Terlebih INA selama ini belum berkontribusi besar dalam pembiayaan proyek-proyek infrastruktur pemerintah, bahkan pemerintah masih menjadi sumber utama permodalan INA.
"Dalam konteks menghimpun dana, kerja sama INA dan SRF ini menjadi inisiasi bagus... Dalam konteks Indonesia, tentu bagaimana mendorong kepentingan strategis dalam pembiayaan proyek-proyek nasional," kata Rendy kepada BenarNews.
Pemerintah menyuntikkan modal awal INA sebesar Rp75 triliun yang berasal dari Anggaran Pendapatan Belanja Negara 2020 dan 2021 dan pengalihan saham.
Kendati masih tergolong kecil, Global Sovereign Wealth Fund yang mendata aktivitas investasi lebih dari 400 lembaga pengelola investasi di dunia menyatakan pada Mei lalu bahwa INA menempati urutan pertama perihal jumlah investasi terbesar sepanjang April 2022, mencapai US$2,7 miliar atau sekitar Rp 39,19 triliun.
Keseluruhan investasi pada bulan itu adalah US$11,8 miliar atau sekitar Rp 171,31 triliun.
Uni Emirate Arab sudah berkomitmen untuk menginvestasikan US$10 miliar di INA, sementara Arab Saudi juga sudah menyatakan minatnya, kata pejabat Indonesia.
Dalam kesempatan terpisah, Menteri Luar Negeri China Wang Yi akan melakukan kunjungan ke Asia Tenggara termasuk pertemuan bilateral tingkat tinggi dengan pejabat Indonesia setelah pertemuan menteri luar negeri G20 di Bali pada 8 Juli.
Wang Yi akan melakukan Pertemuan Kedua Mekanisme Kerja Sama Dialog Tingkat Tinggi China-Indonesia dengan Menteri Koordinator Bidang Investasi dan Maritim, Luhut Pandjaitan pada 9 Juli, kata Kementerian Luar Negeri di Jakarta.
Lawatan Wang Yi ke sejumlah negara Asia Tenggara termasuk Myanmar, Indonesia, Filipina, Thailand dan Malaysia menunjukkan pentingnya kawasan ini bagi China, terutama untuk memastikan kerja sama BRI berjalan sesuai rencana, kata Juru Bicara Kementerian Luar Negeri China Zhao Lijian.
“China berharap bisa memperdalam komunikasi strategis dengan empat negara Asia Tenggara, bekerja untuk kerja sama Belt and Road, membangun rumah yang damai, aman dan tenteram, sejahtera, indah dan bersahabat dan memulai Kemitraan Strategis Komprehensif China-ASEAN dengan awal yang baik,” ujar Zhao Lijian seperti dimuat dalam situs Kementerian Luar Negeri China.

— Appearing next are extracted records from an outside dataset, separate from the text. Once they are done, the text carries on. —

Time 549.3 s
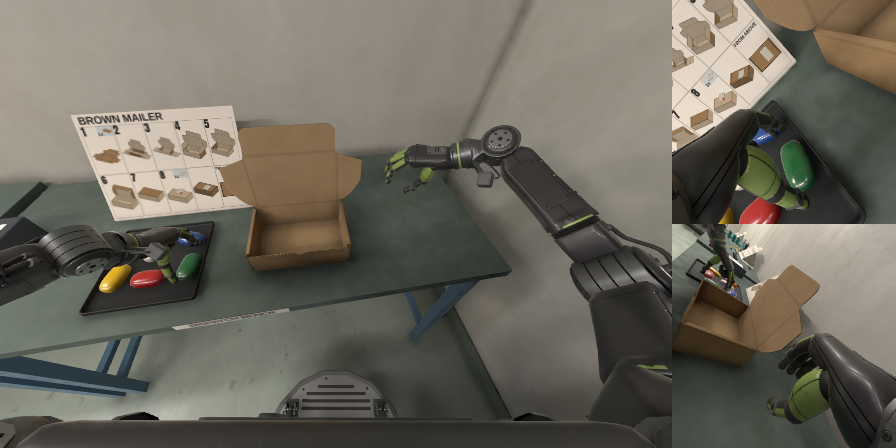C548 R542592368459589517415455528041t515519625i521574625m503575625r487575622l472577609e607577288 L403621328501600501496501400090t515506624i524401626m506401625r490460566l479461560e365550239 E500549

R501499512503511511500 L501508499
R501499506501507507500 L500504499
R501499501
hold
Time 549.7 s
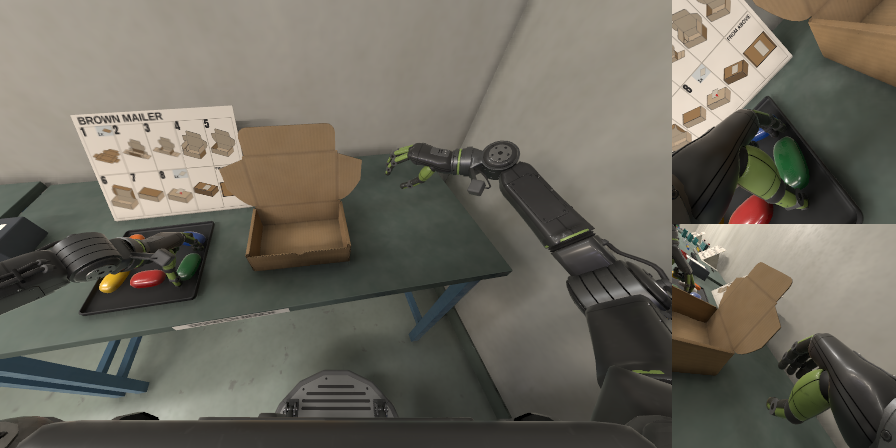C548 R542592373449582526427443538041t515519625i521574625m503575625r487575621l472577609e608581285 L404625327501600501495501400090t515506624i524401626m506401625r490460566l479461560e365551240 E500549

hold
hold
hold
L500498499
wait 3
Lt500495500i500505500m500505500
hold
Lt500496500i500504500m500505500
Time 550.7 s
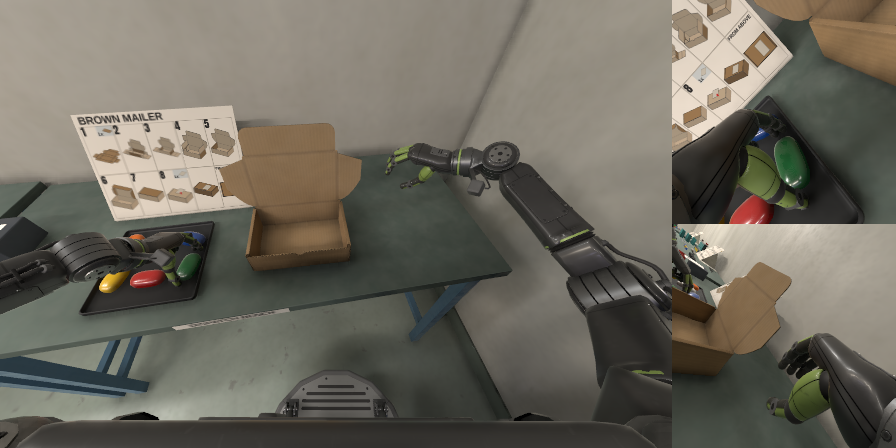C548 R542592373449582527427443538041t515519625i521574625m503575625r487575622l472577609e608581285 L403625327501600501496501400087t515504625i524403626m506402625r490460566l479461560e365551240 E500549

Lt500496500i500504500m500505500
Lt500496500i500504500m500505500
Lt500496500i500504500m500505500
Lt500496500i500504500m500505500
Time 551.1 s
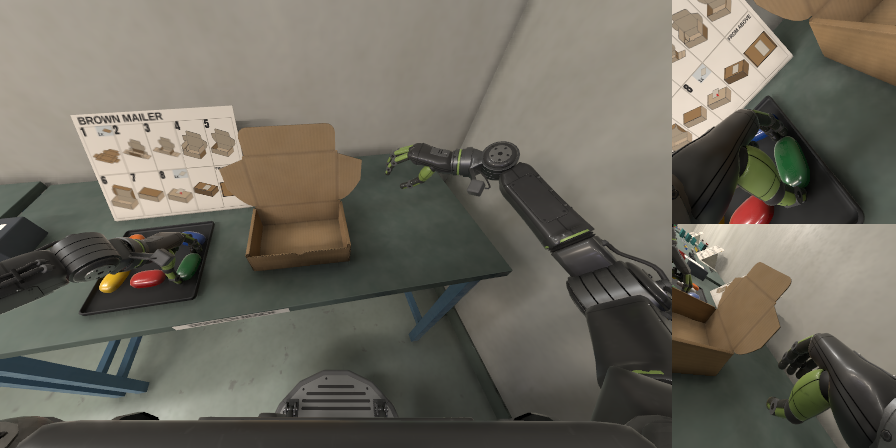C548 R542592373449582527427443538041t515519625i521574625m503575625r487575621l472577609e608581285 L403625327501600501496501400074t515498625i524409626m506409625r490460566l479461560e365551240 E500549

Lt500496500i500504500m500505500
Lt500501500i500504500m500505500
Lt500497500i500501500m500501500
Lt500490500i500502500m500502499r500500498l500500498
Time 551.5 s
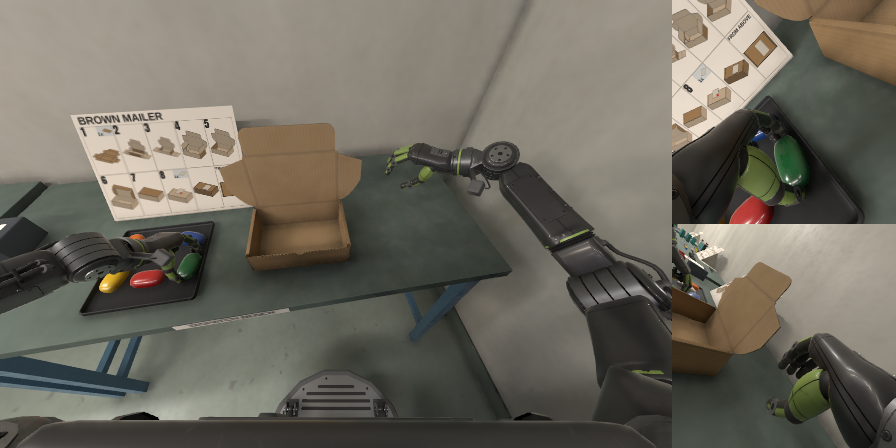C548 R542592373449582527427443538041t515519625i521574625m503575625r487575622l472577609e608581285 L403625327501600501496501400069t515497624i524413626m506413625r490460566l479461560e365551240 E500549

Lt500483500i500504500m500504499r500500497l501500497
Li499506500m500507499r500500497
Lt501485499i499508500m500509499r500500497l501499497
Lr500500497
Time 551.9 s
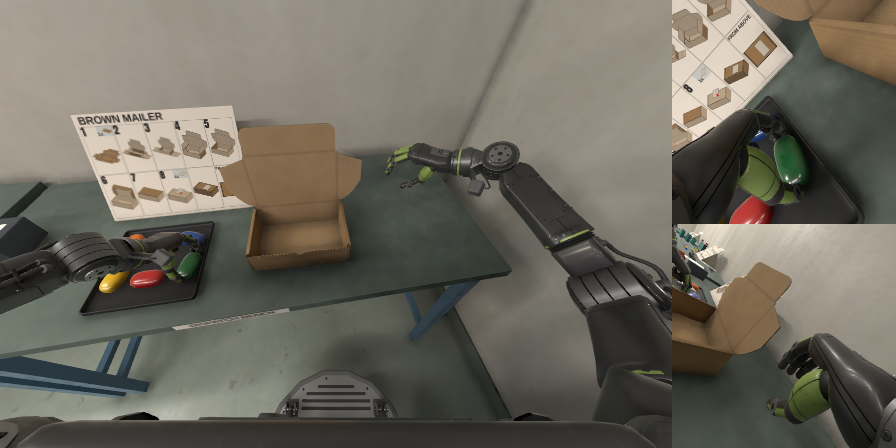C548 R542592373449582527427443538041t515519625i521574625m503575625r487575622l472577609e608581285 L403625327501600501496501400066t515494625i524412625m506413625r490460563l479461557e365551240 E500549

Muhadi Sugiono, pengajar Hubungan Internasional Universitas Gadjah Mada (UGM) mengatakan bagi China, Asia Tenggara adalah halaman belakangnya, sehingga berkepentingan untuk memastikan agar kawasan tersebut sesuai dengan keinginan mereka.
Kendati China memiliki proyek BRI di kawasan, negara-negara Asia Tenggara juga berhati-hati menjalin hubungan lebih erat, di tengah kompetisi Beijing dengan Washington.

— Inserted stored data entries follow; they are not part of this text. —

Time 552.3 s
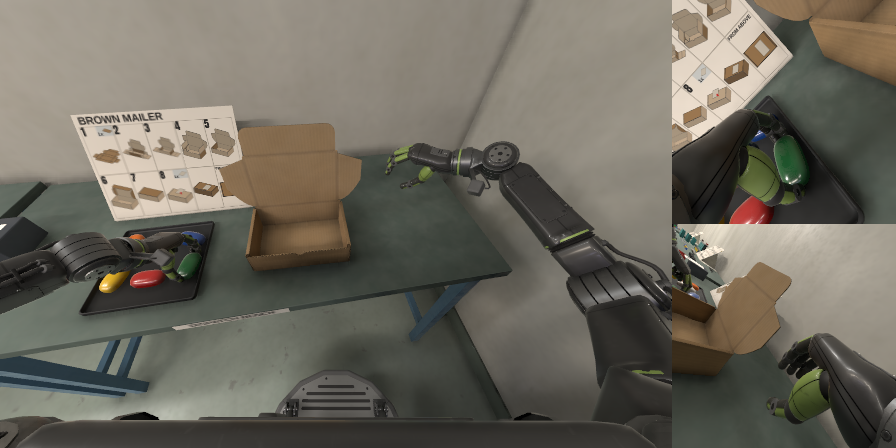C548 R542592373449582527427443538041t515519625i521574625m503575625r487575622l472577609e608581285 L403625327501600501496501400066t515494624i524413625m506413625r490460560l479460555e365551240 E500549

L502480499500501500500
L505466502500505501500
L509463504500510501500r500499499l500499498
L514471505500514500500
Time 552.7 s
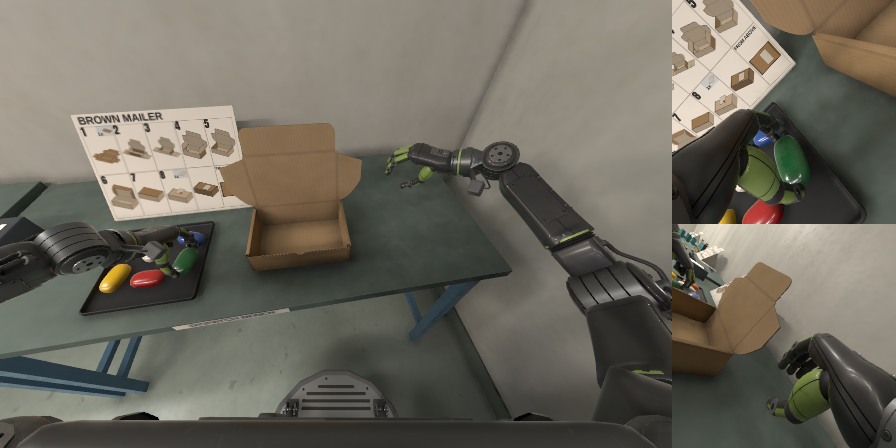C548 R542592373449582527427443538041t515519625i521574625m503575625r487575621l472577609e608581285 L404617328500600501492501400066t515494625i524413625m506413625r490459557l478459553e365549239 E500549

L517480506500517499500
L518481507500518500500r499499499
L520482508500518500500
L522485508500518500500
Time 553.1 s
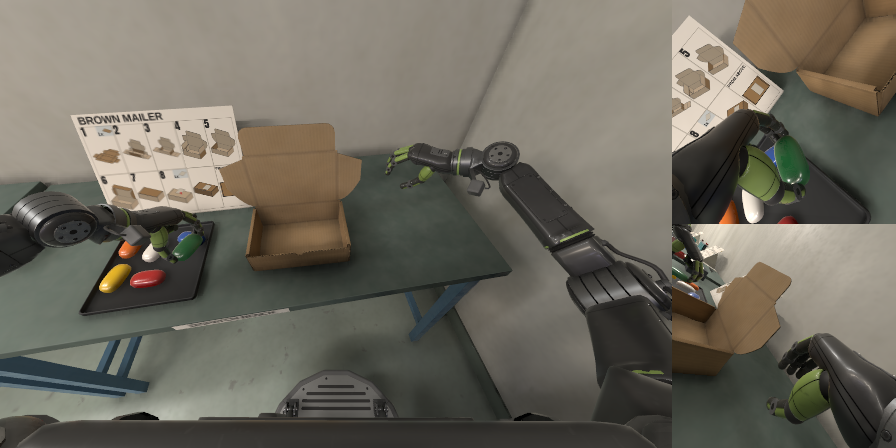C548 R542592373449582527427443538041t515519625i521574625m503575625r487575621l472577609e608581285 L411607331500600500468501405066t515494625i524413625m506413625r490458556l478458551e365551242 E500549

“Seperti Indonesia, secara ekonomi sangat bergantung dengan China, tapi secara postur keamanan cenderung ke Amerika Serikat,” ujar dia pada BenarNews.

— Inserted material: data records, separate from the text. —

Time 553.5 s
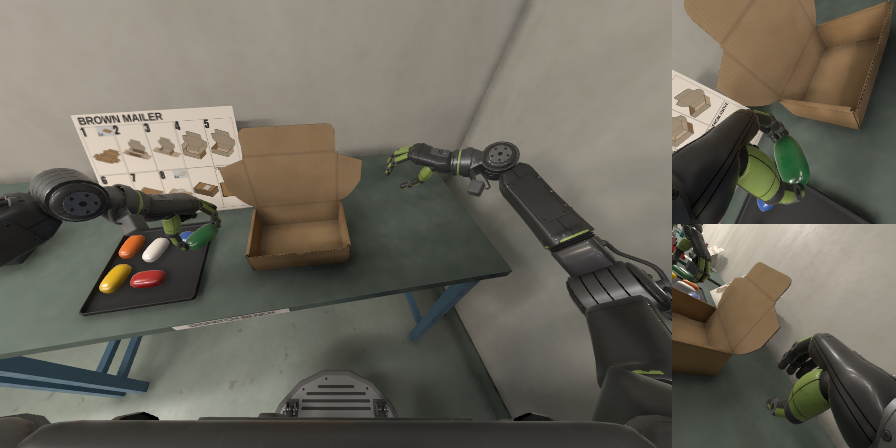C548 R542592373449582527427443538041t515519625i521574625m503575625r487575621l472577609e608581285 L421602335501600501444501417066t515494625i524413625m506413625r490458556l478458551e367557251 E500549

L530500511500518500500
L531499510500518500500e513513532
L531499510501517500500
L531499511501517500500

Karena itu, China akan tetap menahan diri untuk tidak terlalu agresif di kawasan meski mempunyai masalah teritorial di Laut China Selatan dengan berbagai negara Asia Tenggara, ujarnya.
Nur Rachmat Yuliantoro, juga pengajar di jurusan yang sama di UGM mengatakan kunjungan Wang Yi ke Asia Tenggara ini menyiratkan pesan bahwa China akan tetap menjadi “negara yang bersahabat” di kawasan itu.
“China adalah aktor utama dalam dinamika politik dan keamanan di Asia Tenggara,” tegasnya.
Dengan kekuatan keras (hard power) dan kekuatan lunak (soft power) yang dimiliki, China berpotensi besar mengembangkan kerja sama soal keamanan dan perdamaian dengan negara-negara Asia Tenggara.
“Hal itu bisa saja terjadi, namun dengan tetap mempertimbangkan faktor AS yang tentunya tidak ingin ada halangan bagi kepentingan nasionalnya di kawasan,” tutupnya.